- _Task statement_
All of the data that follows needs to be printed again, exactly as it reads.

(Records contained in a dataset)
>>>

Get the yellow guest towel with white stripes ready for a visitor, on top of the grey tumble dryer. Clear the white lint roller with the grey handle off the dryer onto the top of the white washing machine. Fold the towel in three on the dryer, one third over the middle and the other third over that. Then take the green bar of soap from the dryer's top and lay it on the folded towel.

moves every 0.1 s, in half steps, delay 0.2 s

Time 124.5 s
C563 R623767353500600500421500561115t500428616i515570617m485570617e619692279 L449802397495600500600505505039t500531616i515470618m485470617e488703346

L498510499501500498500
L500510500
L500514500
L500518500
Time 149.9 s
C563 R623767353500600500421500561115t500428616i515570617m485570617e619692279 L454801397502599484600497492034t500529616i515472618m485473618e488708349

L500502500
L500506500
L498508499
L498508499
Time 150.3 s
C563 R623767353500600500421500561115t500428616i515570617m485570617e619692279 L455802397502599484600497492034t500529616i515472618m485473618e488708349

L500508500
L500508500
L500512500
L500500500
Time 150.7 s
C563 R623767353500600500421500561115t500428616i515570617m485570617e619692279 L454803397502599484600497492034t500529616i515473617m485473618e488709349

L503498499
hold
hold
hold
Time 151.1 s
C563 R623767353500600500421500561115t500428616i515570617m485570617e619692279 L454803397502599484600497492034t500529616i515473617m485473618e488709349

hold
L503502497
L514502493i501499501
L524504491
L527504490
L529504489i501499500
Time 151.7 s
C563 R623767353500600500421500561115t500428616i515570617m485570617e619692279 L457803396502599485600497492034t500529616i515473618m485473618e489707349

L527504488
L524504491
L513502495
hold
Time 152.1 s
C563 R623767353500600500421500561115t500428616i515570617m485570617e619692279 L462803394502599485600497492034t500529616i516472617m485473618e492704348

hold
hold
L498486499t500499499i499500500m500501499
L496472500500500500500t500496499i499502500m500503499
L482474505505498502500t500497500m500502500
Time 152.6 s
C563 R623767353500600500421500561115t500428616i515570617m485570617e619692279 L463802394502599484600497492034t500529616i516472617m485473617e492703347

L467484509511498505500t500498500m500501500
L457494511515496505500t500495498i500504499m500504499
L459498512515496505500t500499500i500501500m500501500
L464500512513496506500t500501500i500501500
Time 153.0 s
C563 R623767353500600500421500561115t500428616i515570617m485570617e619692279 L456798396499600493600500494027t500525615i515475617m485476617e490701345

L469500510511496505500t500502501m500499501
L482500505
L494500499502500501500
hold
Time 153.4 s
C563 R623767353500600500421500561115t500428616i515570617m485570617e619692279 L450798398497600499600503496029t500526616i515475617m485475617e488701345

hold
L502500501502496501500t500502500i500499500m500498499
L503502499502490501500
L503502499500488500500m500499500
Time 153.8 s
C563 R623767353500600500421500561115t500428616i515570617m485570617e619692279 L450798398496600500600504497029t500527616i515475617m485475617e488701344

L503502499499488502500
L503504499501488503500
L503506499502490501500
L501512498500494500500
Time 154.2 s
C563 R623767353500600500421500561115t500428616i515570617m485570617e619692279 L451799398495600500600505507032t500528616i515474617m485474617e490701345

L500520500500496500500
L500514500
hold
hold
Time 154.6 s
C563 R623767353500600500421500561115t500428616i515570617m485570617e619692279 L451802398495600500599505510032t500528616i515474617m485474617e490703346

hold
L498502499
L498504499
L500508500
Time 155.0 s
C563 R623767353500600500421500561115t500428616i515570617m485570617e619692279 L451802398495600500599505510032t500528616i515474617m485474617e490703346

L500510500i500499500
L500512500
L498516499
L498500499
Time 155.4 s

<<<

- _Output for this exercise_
Get the yellow guest towel with white stripes ready for a visitor, on top of the grey tumble dryer. Clear the white lint roller with the grey handle off the dryer onto the top of the white washing machine. Fold the towel in three on the dryer, one third over the middle and the other third over that. Then take the green bar of soap from the dryer's top and lay it on the folded towel.

moves every 0.1 s, in half steps, delay 0.2 s

Time 124.5 s
C563 R623767353500600500421500561115t500428616i515570617m485570617e619692279 L449802397495600500600505505039t500531616i515470618m485470617e488703346

L498510499501500498500
L500510500
L500514500
L500518500
Time 149.9 s
C563 R623767353500600500421500561115t500428616i515570617m485570617e619692279 L454801397502599484600497492034t500529616i515472618m485473618e488708349

L500502500
L500506500
L498508499
L498508499
Time 150.3 s
C563 R623767353500600500421500561115t500428616i515570617m485570617e619692279 L455802397502599484600497492034t500529616i515472618m485473618e488708349

L500508500
L500508500
L500512500
L500500500
Time 150.7 s
C563 R623767353500600500421500561115t500428616i515570617m485570617e619692279 L454803397502599484600497492034t500529616i515473617m485473618e488709349

L503498499
hold
hold
hold
Time 151.1 s
C563 R623767353500600500421500561115t500428616i515570617m485570617e619692279 L454803397502599484600497492034t500529616i515473617m485473618e488709349

hold
L503502497
L514502493i501499501
L524504491
L527504490
L529504489i501499500
Time 151.7 s
C563 R623767353500600500421500561115t500428616i515570617m485570617e619692279 L457803396502599485600497492034t500529616i515473618m485473618e489707349

L527504488
L524504491
L513502495
hold
Time 152.1 s
C563 R623767353500600500421500561115t500428616i515570617m485570617e619692279 L462803394502599485600497492034t500529616i516472617m485473618e492704348

hold
hold
L498486499t500499499i499500500m500501499
L496472500500500500500t500496499i499502500m500503499
L482474505505498502500t500497500m500502500
Time 152.6 s
C563 R623767353500600500421500561115t500428616i515570617m485570617e619692279 L463802394502599484600497492034t500529616i516472617m485473617e492703347

L467484509511498505500t500498500m500501500
L457494511515496505500t500495498i500504499m500504499
L459498512515496505500t500499500i500501500m500501500
L464500512513496506500t500501500i500501500
Time 153.0 s
C563 R623767353500600500421500561115t500428616i515570617m485570617e619692279 L456798396499600493600500494027t500525615i515475617m485476617e490701345

L469500510511496505500t500502501m500499501
L482500505
L494500499502500501500
hold
Time 153.4 s
C563 R623767353500600500421500561115t500428616i515570617m485570617e619692279 L450798398497600499600503496029t500526616i515475617m485475617e488701345

hold
L502500501502496501500t500502500i500499500m500498499
L503502499502490501500
L503502499500488500500m500499500
Time 153.8 s
C563 R623767353500600500421500561115t500428616i515570617m485570617e619692279 L450798398496600500600504497029t500527616i515475617m485475617e488701344

L503502499499488502500
L503504499501488503500
L503506499502490501500
L501512498500494500500
Time 154.2 s
C563 R623767353500600500421500561115t500428616i515570617m485570617e619692279 L451799398495600500600505507032t500528616i515474617m485474617e490701345

L500520500500496500500
L500514500
hold
hold
Time 154.6 s
C563 R623767353500600500421500561115t500428616i515570617m485570617e619692279 L451802398495600500599505510032t500528616i515474617m485474617e490703346

hold
L498502499
L498504499
L500508500
Time 155.0 s
C563 R623767353500600500421500561115t500428616i515570617m485570617e619692279 L451802398495600500599505510032t500528616i515474617m485474617e490703346

L500510500i500499500
L500512500
L498516499
L498500499
Time 155.4 s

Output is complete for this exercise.